- Michael Nyman
The Man Who Mistook His Wife For A Hat (1986)
- Chester Music Ltd (World)
- hp/2vn.va.2vc/pf
- Soprano, Tenor, Baritone
- 1 hr 10 min
- Christopher Rawlence, based on the case study by Oliver Sacks
- English, German, Russian
Programme Note
BRIEF SYNOPSIS
An investigation into the world of a man (Dr P) with visual agnosia (or ‘mental blindness’ due to damage of the visual parts of the brain). Such patients ‘see but do not see’. They see colours, lines, boundaries, simple shapes, patterns, movement – but they are unable to recognise, or find sense in, what they see. They cannot recognise people or places or common objects; their visual world is no longer meaningful or familiar, but strange, abstract, chaotic, mystifying. If a world cannot be organised visually, other organizing principles may be found and used. In the case of Dr P, a gifted performer, his exceptional musical ability allows him, in large measure, to return sense to the world by putting it and his actions into music.
FULL SYNOPSIS
i. Prologue: The Examiner delivers an address concerning his approach to neurology, and introduces the case of Doctor P.
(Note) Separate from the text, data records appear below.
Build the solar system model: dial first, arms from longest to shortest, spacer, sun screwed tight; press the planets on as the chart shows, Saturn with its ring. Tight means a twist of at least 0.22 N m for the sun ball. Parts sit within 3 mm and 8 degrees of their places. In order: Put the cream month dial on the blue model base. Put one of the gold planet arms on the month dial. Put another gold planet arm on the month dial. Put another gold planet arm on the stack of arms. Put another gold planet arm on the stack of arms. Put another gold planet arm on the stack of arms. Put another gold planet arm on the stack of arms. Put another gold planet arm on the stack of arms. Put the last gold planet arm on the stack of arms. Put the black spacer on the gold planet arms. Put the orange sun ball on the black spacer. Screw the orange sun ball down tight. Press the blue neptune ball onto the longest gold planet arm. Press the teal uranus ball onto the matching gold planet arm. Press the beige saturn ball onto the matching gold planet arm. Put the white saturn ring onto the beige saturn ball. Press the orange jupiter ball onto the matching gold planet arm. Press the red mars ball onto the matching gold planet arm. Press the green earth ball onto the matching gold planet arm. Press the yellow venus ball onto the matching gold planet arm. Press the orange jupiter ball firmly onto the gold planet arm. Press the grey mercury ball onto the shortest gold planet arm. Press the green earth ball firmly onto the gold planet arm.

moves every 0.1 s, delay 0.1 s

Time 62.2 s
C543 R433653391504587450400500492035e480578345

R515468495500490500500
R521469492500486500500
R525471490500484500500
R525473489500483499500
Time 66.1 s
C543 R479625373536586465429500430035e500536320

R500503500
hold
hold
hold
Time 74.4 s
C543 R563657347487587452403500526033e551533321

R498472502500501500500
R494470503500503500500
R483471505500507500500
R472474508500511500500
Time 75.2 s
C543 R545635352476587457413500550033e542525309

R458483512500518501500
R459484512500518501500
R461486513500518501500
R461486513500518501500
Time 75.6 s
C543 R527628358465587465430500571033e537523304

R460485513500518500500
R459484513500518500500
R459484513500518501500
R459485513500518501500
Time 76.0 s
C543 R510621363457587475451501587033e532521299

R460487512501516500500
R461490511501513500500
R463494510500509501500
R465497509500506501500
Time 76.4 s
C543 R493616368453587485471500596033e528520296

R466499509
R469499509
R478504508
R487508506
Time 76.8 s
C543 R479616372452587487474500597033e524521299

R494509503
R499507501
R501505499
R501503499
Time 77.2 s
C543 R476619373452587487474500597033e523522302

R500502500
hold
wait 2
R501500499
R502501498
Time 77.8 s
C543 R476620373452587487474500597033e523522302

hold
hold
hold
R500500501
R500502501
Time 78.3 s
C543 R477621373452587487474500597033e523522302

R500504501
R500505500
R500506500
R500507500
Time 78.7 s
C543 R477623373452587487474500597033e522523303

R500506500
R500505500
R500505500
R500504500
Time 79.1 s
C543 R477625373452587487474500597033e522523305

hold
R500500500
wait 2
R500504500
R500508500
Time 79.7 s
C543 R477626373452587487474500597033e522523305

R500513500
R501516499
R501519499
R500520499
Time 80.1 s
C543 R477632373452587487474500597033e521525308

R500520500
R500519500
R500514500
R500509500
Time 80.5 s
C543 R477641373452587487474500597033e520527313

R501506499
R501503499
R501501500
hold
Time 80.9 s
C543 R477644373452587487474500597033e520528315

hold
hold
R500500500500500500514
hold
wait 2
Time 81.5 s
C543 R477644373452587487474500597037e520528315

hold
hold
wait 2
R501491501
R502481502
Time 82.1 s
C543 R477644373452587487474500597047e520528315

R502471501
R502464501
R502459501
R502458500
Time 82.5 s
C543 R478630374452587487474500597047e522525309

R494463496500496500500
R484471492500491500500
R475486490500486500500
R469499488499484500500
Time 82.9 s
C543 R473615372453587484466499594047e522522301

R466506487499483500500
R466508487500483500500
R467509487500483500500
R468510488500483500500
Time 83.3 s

ii. The First Examination: Doctor and Mrs P. arrive at the neurologist's clinic, having been referred by an ophthalmologist. A series of routine neurological tests is carried out, revealing little. As he prepares to depart, P makes several alarming mistakes and the neurologist resolves to see him again.
iii. The House Call: Baffled by his first meeting with P, the neurologist determines to observe his patient in the environment of his own home. The investigation continues as the neurologist engages P in a variety of visual exercises designed to reveal the nature of P's condition: geometric solids / cartoons/ television/ photographs/ rose/ glove/ chess game.
iv. Testing Visual Memory: The neurologist asks P to describe, form one end to the other, the buildings and layout of a local street they both know well.
v. Paintings as Pathology? An Argument: The neurologist discovers that P is a talented amateur painter. Upon examining a portfolio of his paintings, he concludes that P's illness is reflected in these works, which have moved from representational, figurative painting to the purely abstract. This conclusion angers Mrs, P, who is insistent that the change in her husband's painting style is an expression of his artistic development, not of his deepening illness.
vi. The Prescription: As P continues enjoying his tea, Mrs, P explains to the neurologist how her husband manages, through music, to cope with daily life in spite of his perceptual problems.
vii. Epilogue: The neurologist delivers his concluding remarks on the case.
PROGRAMME NOTE
Dr. P and his wife both have elements of the heroic, but the real hero in The Hat is surely music - the power of music to organise and integrate, to knit or re-knit a shattered world into sense.
I have said this in the case history, but it needs to be shown: 'what can be shown cannot be said.' And how better could it be shown - indeed how else - than by an opera? This was Michael Nyman's brilliant inspiration. One would not have thought, on principle, that such matters of neurology or epistemology could be explored in an opera - but opera turns out to be the perfect medium: the theme seems pre-ordained for the form. Thus, The Man Who Mistook His Wife for a Hat, in a manner which first appears highly improbable, but then seems to be almost inevitable, turns into a neurological opera - the first such in the history of neurology or opera.
© Oliver Sacks
COMPOSER'S NOTE
The subject of The Man Who Mistook His Wife for a Hat, Dr. P, requires music as a lifeline, cue, clue, cure.
Its treatment in the hands of Sacks, Christopher Rawlence, and Michael Morris invites a music which may exaggerate, suggest, narrate, dislocate, illustrate, allude, connect, schematicize, cite, express, analyse, structure, mechanise, differentiate, identify, compress, distance, abstract, represent, recreate, cross-refer, strip-down, denote, motivate, formalise…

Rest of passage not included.